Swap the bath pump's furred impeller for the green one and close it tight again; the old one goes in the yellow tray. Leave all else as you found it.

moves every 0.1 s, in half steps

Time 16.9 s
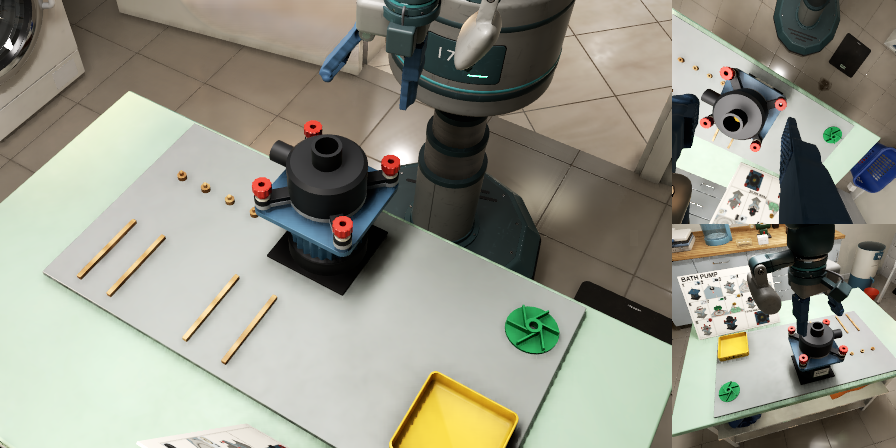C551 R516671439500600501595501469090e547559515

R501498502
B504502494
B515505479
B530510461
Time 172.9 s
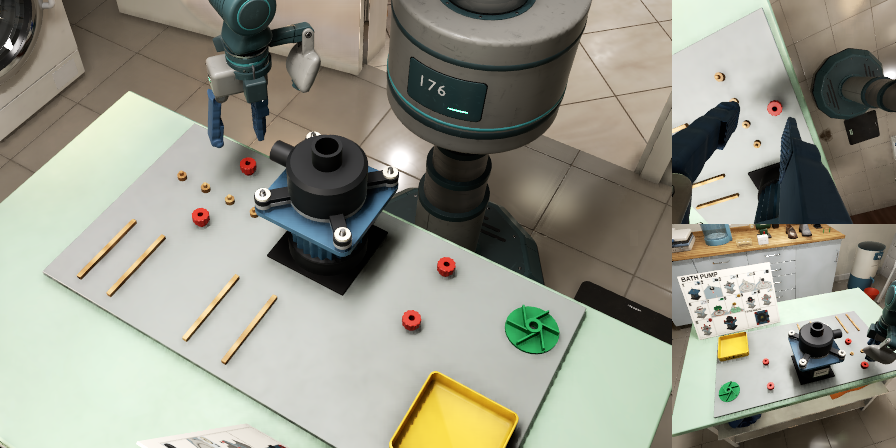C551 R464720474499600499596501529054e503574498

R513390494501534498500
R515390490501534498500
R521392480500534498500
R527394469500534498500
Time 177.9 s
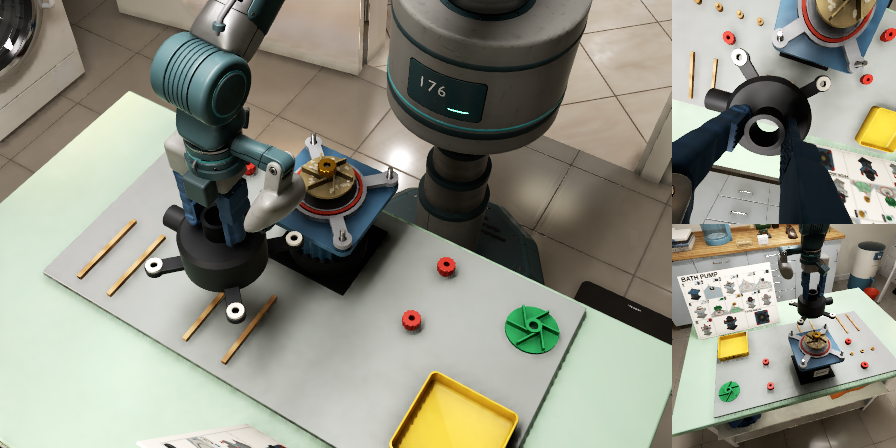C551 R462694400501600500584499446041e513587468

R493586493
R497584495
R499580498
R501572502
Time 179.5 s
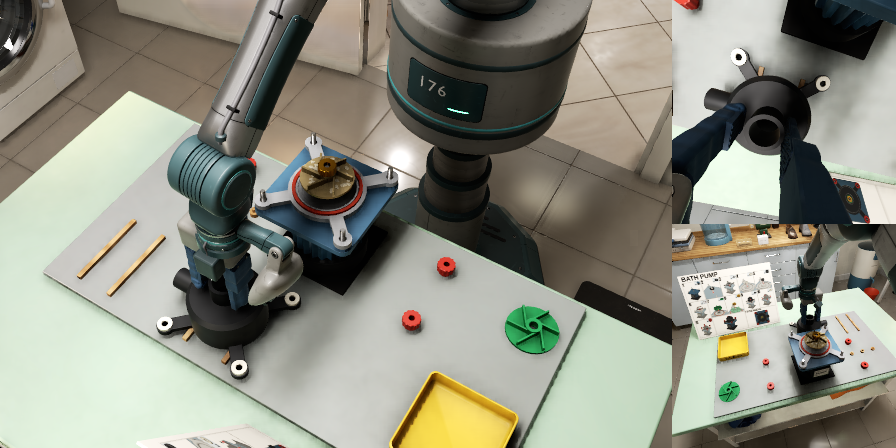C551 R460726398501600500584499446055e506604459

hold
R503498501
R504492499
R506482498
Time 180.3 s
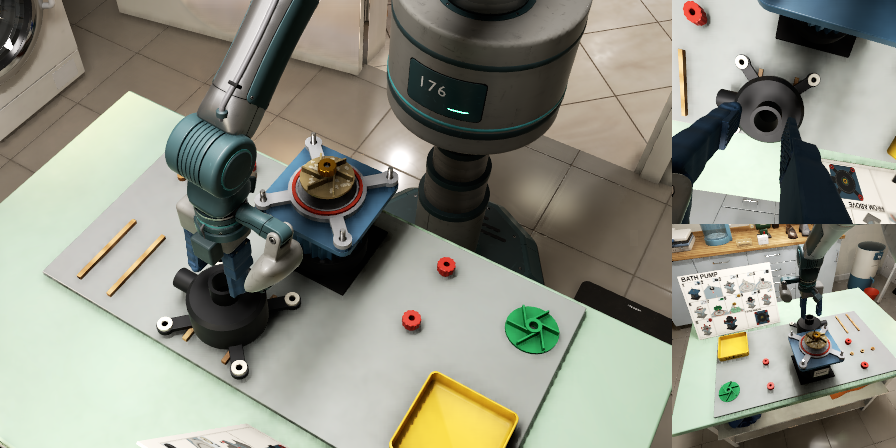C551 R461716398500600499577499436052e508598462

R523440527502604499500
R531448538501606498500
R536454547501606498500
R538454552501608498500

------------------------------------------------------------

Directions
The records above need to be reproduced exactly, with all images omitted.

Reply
Swap the bath pump's furred impeller for the green one and close it tight again; the old one goes in the yellow tray. Leave all else as you found it.

moves every 0.1 s, in half steps

Time 16.9 s
C551 R516671439500600501595501469090e547559515

R501498502
B504502494
B515505479
B530510461
Time 172.9 s
C551 R464720474499600499596501529054e503574498

R513390494501534498500
R515390490501534498500
R521392480500534498500
R527394469500534498500
Time 177.9 s
C551 R462694400501600500584499446041e513587468

R493586493
R497584495
R499580498
R501572502
Time 179.5 s
C551 R460726398501600500584499446055e506604459

hold
R503498501
R504492499
R506482498
Time 180.3 s
C551 R461716398500600499577499436052e508598462

R523440527502604499500
R531448538501606498500
R536454547501606498500
R538454552501608498500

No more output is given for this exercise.